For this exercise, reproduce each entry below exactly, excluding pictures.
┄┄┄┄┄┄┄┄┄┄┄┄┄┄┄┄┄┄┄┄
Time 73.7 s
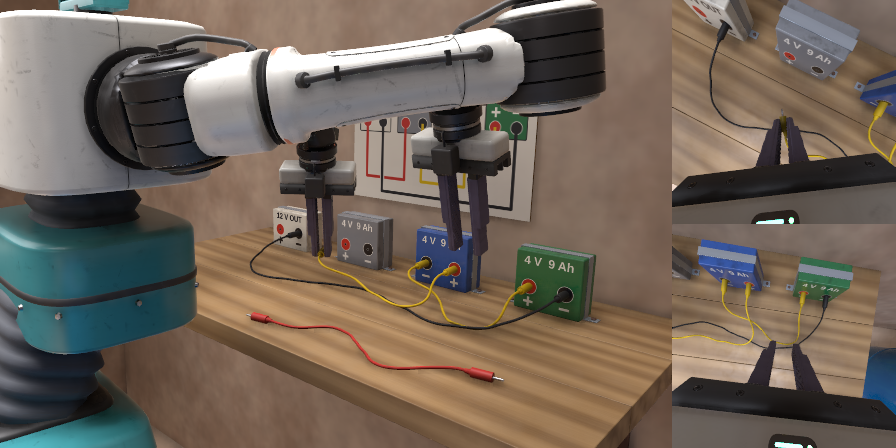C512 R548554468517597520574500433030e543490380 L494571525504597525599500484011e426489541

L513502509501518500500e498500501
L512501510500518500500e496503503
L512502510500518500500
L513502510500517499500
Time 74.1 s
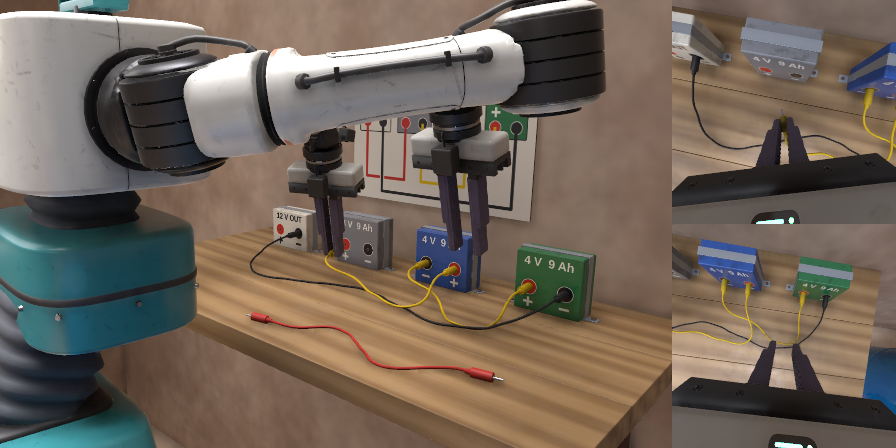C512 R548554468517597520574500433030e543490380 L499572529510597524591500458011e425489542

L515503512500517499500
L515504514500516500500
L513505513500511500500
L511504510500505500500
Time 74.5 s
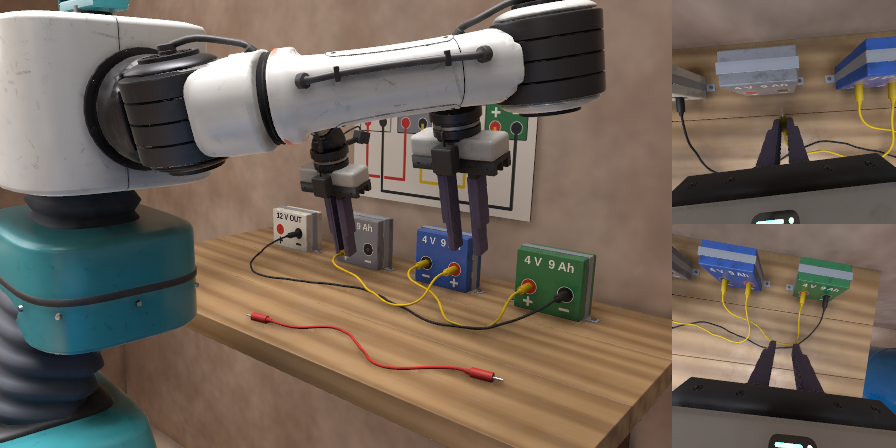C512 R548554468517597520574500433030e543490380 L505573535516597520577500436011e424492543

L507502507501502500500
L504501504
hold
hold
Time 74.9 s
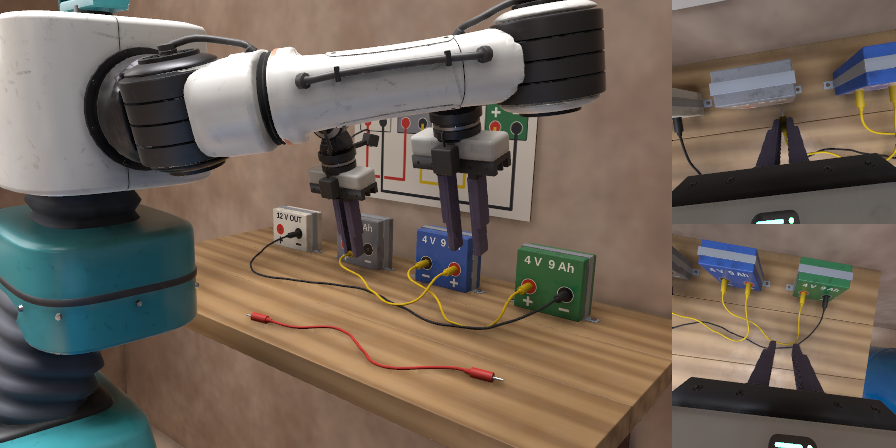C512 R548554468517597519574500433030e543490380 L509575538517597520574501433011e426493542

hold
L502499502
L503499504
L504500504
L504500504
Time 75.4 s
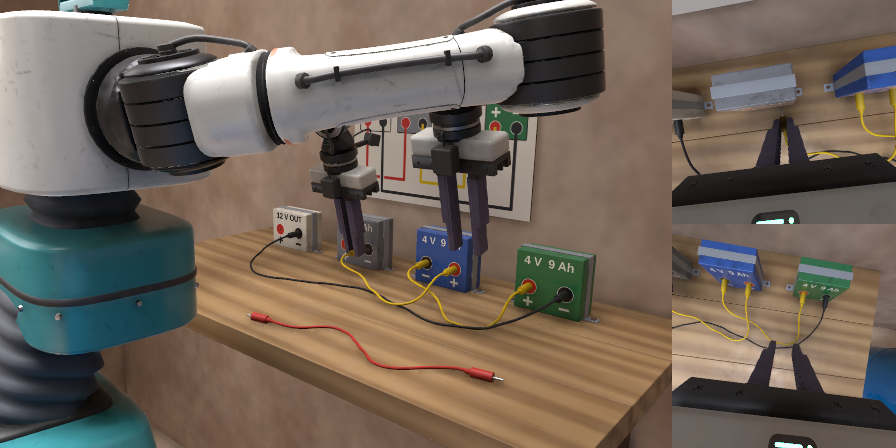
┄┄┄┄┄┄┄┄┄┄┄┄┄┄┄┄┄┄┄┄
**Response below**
Time 73.7 s
C512 R548554468517597520574500433030e543490380 L494571525504597525599500484011e426489541

L513502509501518500500e498500501
L512501510500518500500e496503503
L512502510500518500500
L513502510500517499500
Time 74.1 s
C512 R548554468517597520574500433030e543490380 L499572529510597524591500458011e425489542

L515503512500517499500
L515504514500516500500
L513505513500511500500
L511504510500505500500
Time 74.5 s
C512 R548554468517597520574500433030e543490380 L505573535516597520577500436011e424492543

L507502507501502500500
L504501504
hold
hold
Time 74.9 s
C512 R548554468517597519574500433030e543490380 L509575538517597520574501433011e426493542

hold
L502499502
L503499504
L504500504
L504500504
Time 75.4 s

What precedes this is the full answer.